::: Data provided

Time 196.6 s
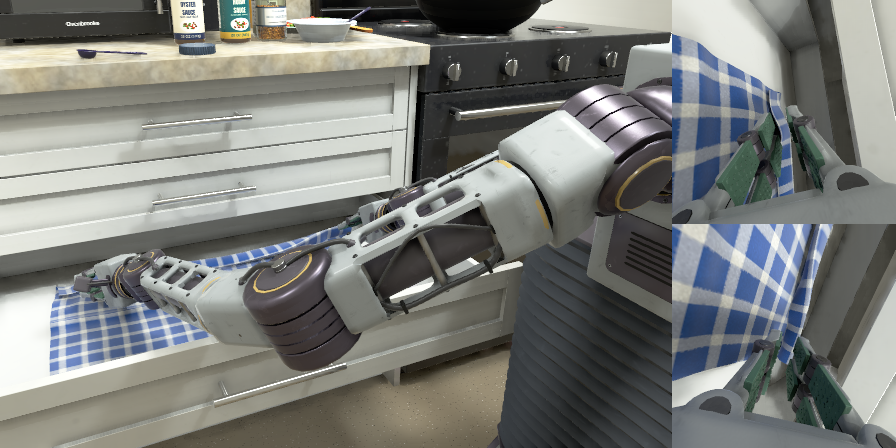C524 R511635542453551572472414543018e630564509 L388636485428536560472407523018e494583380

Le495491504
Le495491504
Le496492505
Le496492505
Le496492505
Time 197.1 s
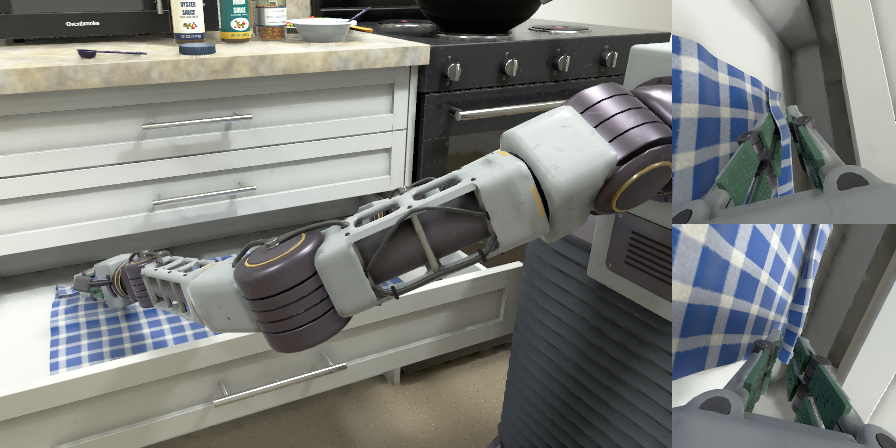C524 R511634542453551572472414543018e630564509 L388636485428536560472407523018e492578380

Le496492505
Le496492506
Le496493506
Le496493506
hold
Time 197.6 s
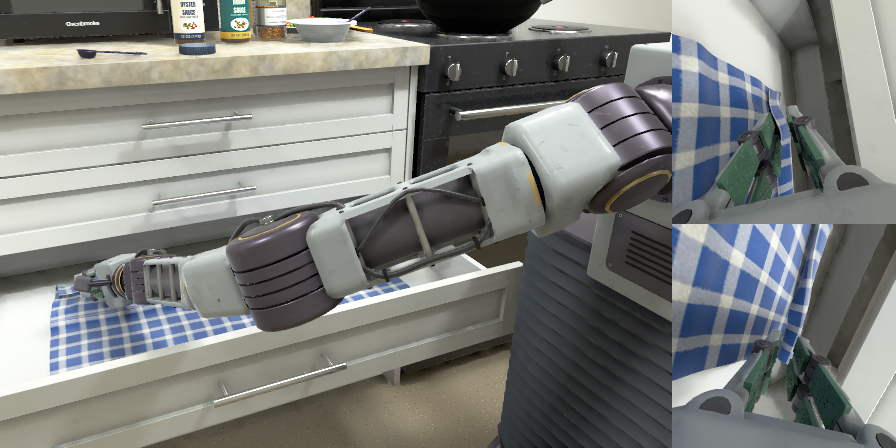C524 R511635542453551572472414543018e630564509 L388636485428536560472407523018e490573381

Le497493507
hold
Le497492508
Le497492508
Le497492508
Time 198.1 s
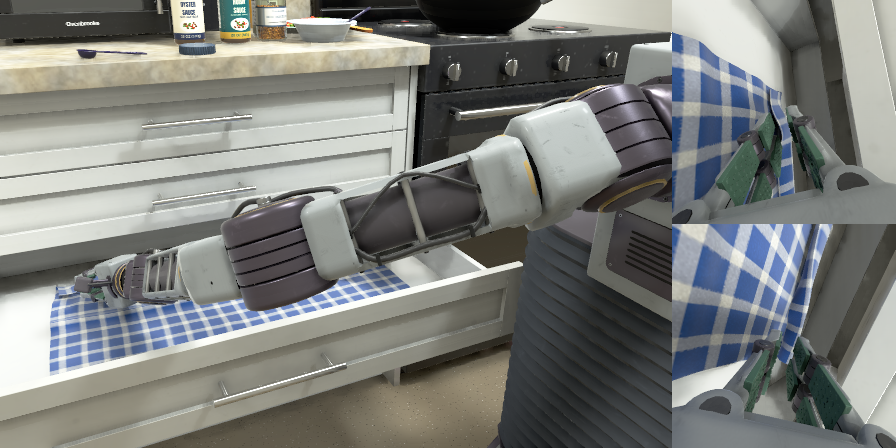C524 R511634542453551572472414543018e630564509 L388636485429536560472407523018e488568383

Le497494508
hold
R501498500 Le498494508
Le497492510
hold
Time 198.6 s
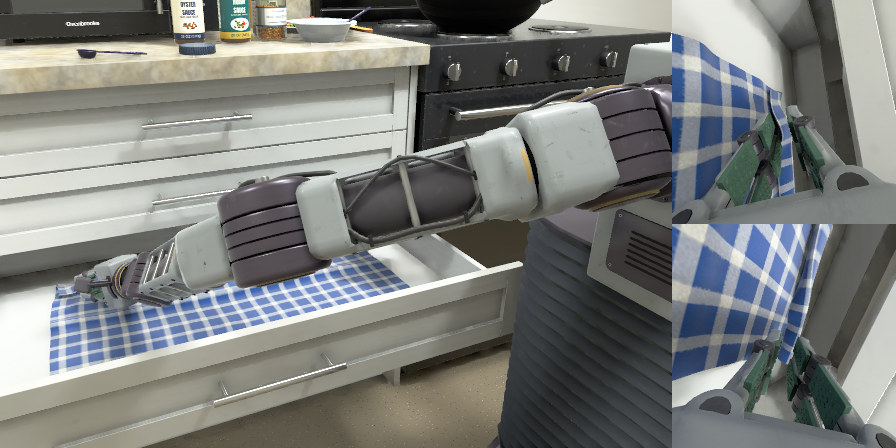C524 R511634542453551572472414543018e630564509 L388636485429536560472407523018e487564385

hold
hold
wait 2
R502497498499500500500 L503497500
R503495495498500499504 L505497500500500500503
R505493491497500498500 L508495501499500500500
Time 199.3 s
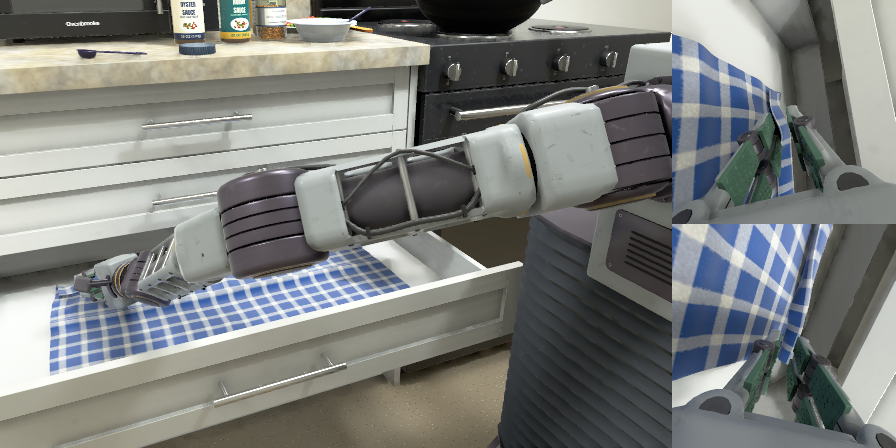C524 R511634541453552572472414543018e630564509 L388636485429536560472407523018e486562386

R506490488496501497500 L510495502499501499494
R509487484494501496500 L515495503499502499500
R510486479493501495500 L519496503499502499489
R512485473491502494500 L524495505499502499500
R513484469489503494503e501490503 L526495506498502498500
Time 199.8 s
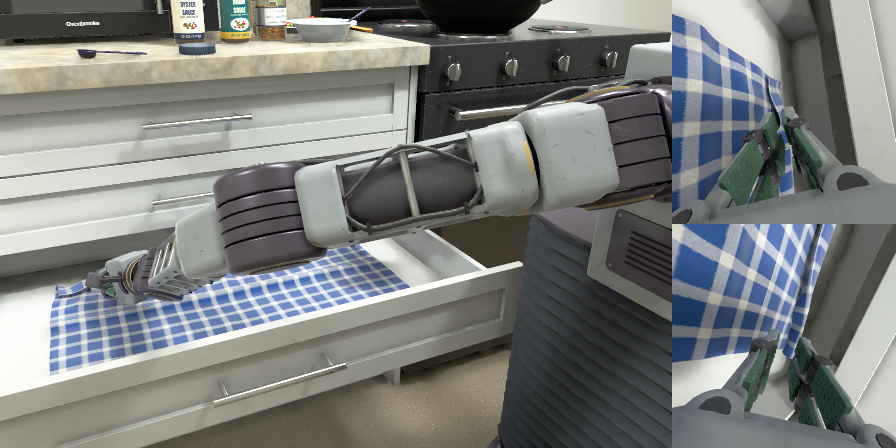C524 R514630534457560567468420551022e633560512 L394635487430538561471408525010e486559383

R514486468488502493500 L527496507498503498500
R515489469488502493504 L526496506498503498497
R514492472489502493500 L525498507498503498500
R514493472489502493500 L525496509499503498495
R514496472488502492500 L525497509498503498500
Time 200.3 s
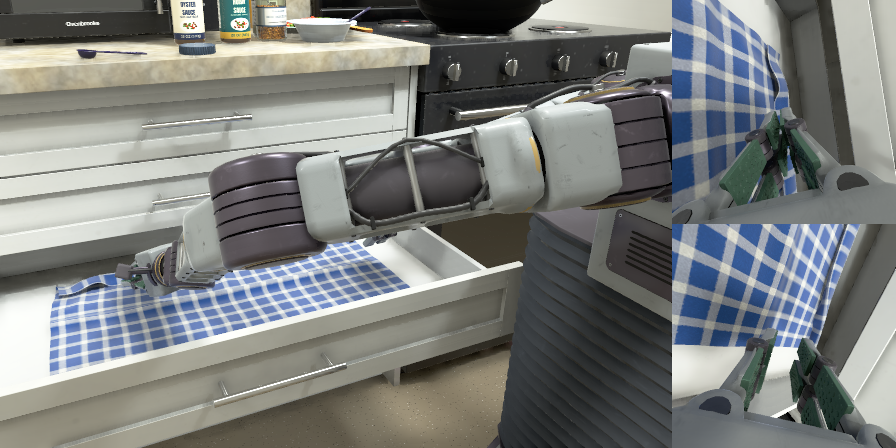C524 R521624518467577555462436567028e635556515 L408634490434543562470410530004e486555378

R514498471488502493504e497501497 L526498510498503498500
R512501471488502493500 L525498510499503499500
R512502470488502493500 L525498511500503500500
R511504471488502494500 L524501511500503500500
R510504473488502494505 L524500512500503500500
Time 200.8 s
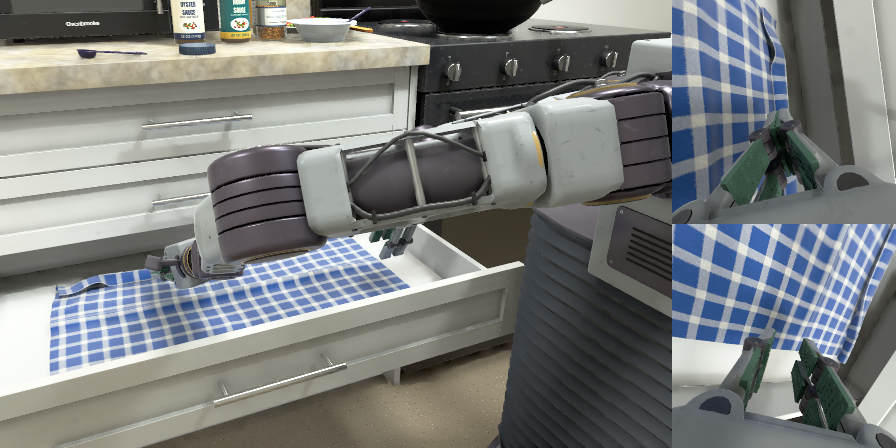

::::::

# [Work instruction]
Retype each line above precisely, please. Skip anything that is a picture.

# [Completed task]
Time 196.6 s
C524 R511635542453551572472414543018e630564509 L388636485428536560472407523018e494583380

Le495491504
Le495491504
Le496492505
Le496492505
Le496492505
Time 197.1 s
C524 R511634542453551572472414543018e630564509 L388636485428536560472407523018e492578380

Le496492505
Le496492506
Le496493506
Le496493506
hold
Time 197.6 s
C524 R511635542453551572472414543018e630564509 L388636485428536560472407523018e490573381

Le497493507
hold
Le497492508
Le497492508
Le497492508
Time 198.1 s
C524 R511634542453551572472414543018e630564509 L388636485429536560472407523018e488568383

Le497494508
hold
R501498500 Le498494508
Le497492510
hold
Time 198.6 s
C524 R511634542453551572472414543018e630564509 L388636485429536560472407523018e487564385

hold
hold
wait 2
R502497498499500500500 L503497500
R503495495498500499504 L505497500500500500503
R505493491497500498500 L508495501499500500500
Time 199.3 s
C524 R511634541453552572472414543018e630564509 L388636485429536560472407523018e486562386

R506490488496501497500 L510495502499501499494
R509487484494501496500 L515495503499502499500
R510486479493501495500 L519496503499502499489
R512485473491502494500 L524495505499502499500
R513484469489503494503e501490503 L526495506498502498500
Time 199.8 s
C524 R514630534457560567468420551022e633560512 L394635487430538561471408525010e486559383

R514486468488502493500 L527496507498503498500
R515489469488502493504 L526496506498503498497
R514492472489502493500 L525498507498503498500
R514493472489502493500 L525496509499503498495
R514496472488502492500 L525497509498503498500
Time 200.3 s
C524 R521624518467577555462436567028e635556515 L408634490434543562470410530004e486555378

R514498471488502493504e497501497 L526498510498503498500
R512501471488502493500 L525498510499503499500
R512502470488502493500 L525498511500503500500
R511504471488502494500 L524501511500503500500
R510504473488502494505 L524500512500503500500
Time 200.8 s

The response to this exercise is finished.